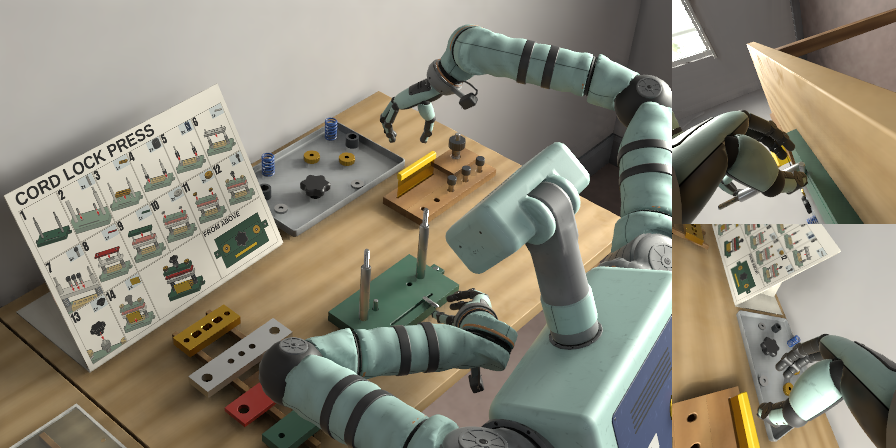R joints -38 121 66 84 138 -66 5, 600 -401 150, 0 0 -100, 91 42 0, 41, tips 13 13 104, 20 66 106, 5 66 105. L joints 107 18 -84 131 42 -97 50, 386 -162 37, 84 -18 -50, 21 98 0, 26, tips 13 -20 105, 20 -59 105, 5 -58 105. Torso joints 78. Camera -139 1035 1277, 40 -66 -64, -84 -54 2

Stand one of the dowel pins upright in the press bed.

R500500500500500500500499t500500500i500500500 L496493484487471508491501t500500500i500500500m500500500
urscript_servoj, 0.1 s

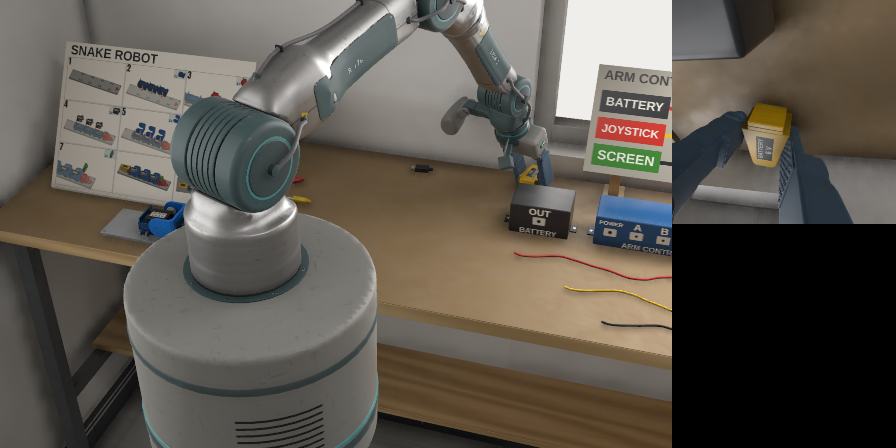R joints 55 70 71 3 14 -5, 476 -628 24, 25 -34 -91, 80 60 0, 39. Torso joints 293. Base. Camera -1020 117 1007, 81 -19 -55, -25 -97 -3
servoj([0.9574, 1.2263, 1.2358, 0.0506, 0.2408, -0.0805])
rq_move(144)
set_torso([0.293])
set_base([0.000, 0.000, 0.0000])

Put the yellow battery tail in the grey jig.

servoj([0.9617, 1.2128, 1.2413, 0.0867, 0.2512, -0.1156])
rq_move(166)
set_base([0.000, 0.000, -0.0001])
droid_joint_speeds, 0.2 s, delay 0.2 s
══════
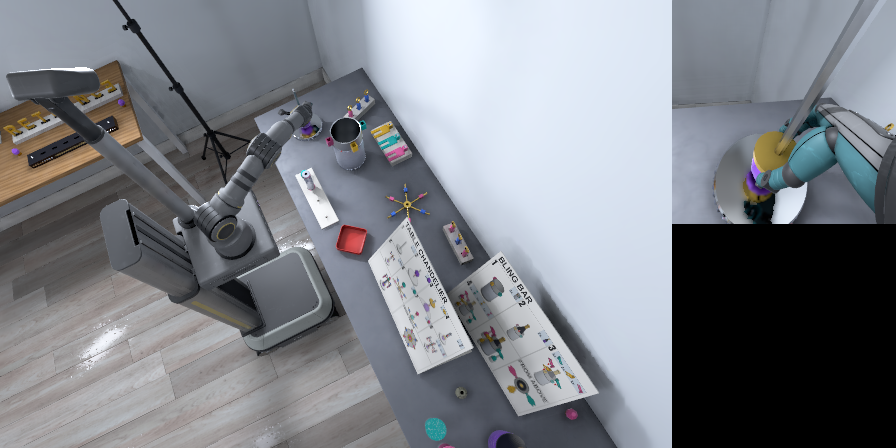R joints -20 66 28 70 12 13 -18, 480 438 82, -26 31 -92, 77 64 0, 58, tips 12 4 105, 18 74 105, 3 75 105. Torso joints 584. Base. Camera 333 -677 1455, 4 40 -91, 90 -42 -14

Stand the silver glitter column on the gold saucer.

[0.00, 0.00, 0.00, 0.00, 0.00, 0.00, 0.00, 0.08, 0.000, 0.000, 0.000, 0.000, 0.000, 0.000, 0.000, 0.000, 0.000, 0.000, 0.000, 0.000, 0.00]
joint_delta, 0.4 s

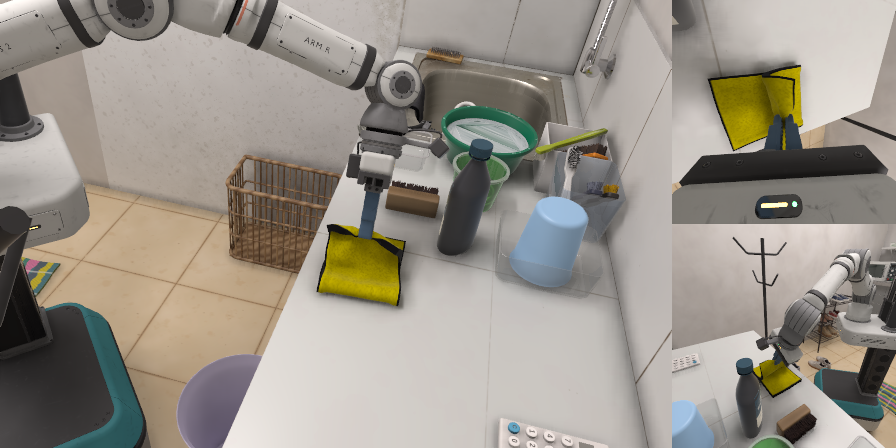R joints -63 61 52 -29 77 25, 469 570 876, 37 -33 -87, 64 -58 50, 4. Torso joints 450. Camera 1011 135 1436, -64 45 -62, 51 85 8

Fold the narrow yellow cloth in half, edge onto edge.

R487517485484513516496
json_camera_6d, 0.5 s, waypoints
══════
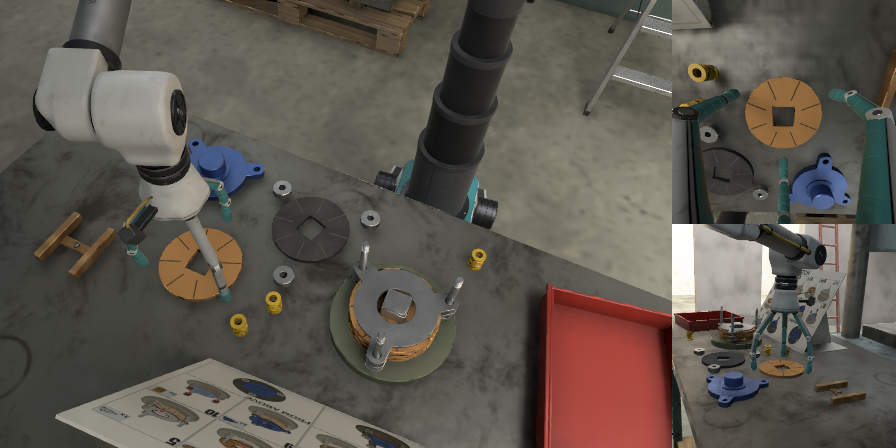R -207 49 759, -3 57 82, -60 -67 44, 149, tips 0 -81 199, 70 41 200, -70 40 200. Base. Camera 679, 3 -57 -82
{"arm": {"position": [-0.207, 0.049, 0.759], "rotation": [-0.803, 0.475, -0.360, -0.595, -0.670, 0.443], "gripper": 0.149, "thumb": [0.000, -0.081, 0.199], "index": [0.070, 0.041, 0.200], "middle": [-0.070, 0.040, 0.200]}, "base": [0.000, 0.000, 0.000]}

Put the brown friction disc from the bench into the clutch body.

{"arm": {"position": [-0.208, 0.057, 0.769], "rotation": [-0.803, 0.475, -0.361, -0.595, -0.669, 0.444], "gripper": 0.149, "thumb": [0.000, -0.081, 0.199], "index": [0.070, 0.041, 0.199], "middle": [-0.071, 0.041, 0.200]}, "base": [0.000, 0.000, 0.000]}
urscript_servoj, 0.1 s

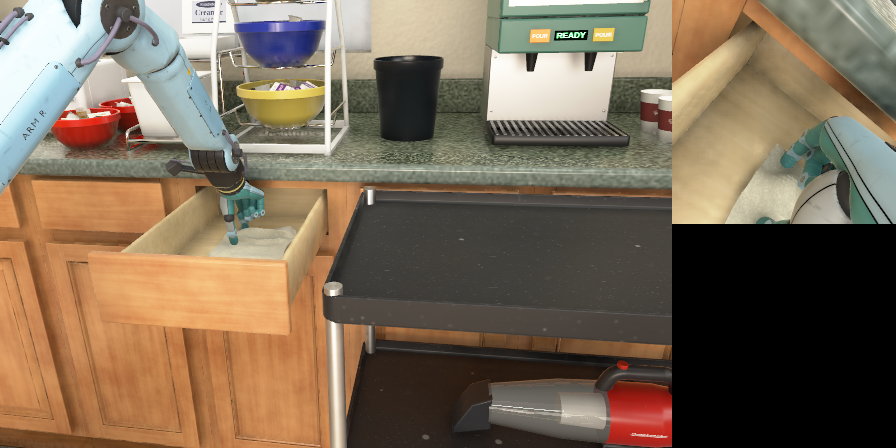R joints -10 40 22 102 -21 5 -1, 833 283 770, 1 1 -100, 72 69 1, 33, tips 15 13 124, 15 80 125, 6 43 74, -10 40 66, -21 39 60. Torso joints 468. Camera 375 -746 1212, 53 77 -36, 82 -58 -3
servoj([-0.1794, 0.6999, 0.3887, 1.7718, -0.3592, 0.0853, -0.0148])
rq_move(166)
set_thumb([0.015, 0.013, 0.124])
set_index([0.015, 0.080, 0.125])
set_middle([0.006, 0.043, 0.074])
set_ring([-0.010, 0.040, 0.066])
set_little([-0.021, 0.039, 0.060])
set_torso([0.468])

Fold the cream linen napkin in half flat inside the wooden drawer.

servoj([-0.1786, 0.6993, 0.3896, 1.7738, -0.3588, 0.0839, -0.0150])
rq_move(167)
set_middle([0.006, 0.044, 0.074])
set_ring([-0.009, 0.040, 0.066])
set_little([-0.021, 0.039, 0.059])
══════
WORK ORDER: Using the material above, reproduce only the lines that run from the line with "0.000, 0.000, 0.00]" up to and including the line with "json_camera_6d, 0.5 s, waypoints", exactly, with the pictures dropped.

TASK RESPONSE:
[0.00, 0.00, 0.00, 0.00, 0.00, 0.00, 0.00, 0.08, 0.000, 0.000, 0.000, 0.000, 0.000, 0.000, 0.000, 0.000, 0.000, 0.000, 0.000, 0.000, 0.00]
joint_delta, 0.4 s

R joints -63 61 52 -29 77 25, 469 570 876, 37 -33 -87, 64 -58 50, 4. Torso joints 450. Camera 1011 135 1436, -64 45 -62, 51 85 8

Fold the narrow yellow cloth in half, edge onto edge.

R487517485484513516496
json_camera_6d, 0.5 s, waypoints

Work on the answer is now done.